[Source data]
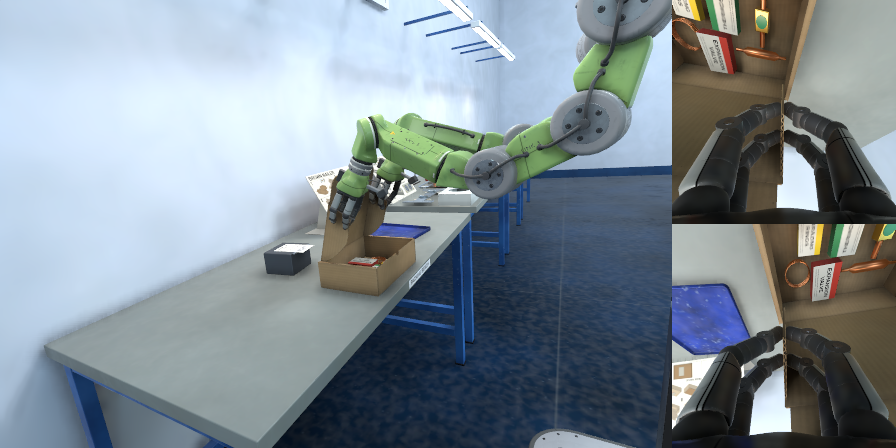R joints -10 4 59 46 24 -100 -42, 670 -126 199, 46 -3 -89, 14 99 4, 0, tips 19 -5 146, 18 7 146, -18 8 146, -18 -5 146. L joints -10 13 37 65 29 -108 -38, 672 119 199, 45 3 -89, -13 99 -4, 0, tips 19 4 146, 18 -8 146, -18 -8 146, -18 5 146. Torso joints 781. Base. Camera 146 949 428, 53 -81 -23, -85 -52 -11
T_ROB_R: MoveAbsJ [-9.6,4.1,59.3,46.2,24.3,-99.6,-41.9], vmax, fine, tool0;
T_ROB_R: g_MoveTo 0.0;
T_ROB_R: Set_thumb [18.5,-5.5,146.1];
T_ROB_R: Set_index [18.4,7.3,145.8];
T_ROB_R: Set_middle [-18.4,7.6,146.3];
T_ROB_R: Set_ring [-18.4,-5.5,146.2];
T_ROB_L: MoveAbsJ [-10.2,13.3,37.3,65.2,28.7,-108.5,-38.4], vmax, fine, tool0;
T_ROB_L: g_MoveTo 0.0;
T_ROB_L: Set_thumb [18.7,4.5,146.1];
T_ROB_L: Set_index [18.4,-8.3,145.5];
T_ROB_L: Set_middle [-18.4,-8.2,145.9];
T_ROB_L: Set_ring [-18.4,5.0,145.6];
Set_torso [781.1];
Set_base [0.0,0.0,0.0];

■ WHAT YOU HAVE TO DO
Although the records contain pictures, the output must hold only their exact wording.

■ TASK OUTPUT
R joints -10 4 59 46 24 -100 -42, 670 -126 199, 46 -3 -89, 14 99 4, 0, tips 19 -5 146, 18 7 146, -18 8 146, -18 -5 146. L joints -10 13 37 65 29 -108 -38, 672 119 199, 45 3 -89, -13 99 -4, 0, tips 19 4 146, 18 -8 146, -18 -8 146, -18 5 146. Torso joints 781. Base. Camera 146 949 428, 53 -81 -23, -85 -52 -11
T_ROB_R: MoveAbsJ [-9.6,4.1,59.3,46.2,24.3,-99.6,-41.9], vmax, fine, tool0;
T_ROB_R: g_MoveTo 0.0;
T_ROB_R: Set_thumb [18.5,-5.5,146.1];
T_ROB_R: Set_index [18.4,7.3,145.8];
T_ROB_R: Set_middle [-18.4,7.6,146.3];
T_ROB_R: Set_ring [-18.4,-5.5,146.2];
T_ROB_L: MoveAbsJ [-10.2,13.3,37.3,65.2,28.7,-108.5,-38.4], vmax, fine, tool0;
T_ROB_L: g_MoveTo 0.0;
T_ROB_L: Set_thumb [18.7,4.5,146.1];
T_ROB_L: Set_index [18.4,-8.3,145.5];
T_ROB_L: Set_middle [-18.4,-8.2,145.9];
T_ROB_L: Set_ring [-18.4,5.0,145.6];
Set_torso [781.1];
Set_base [0.0,0.0,0.0];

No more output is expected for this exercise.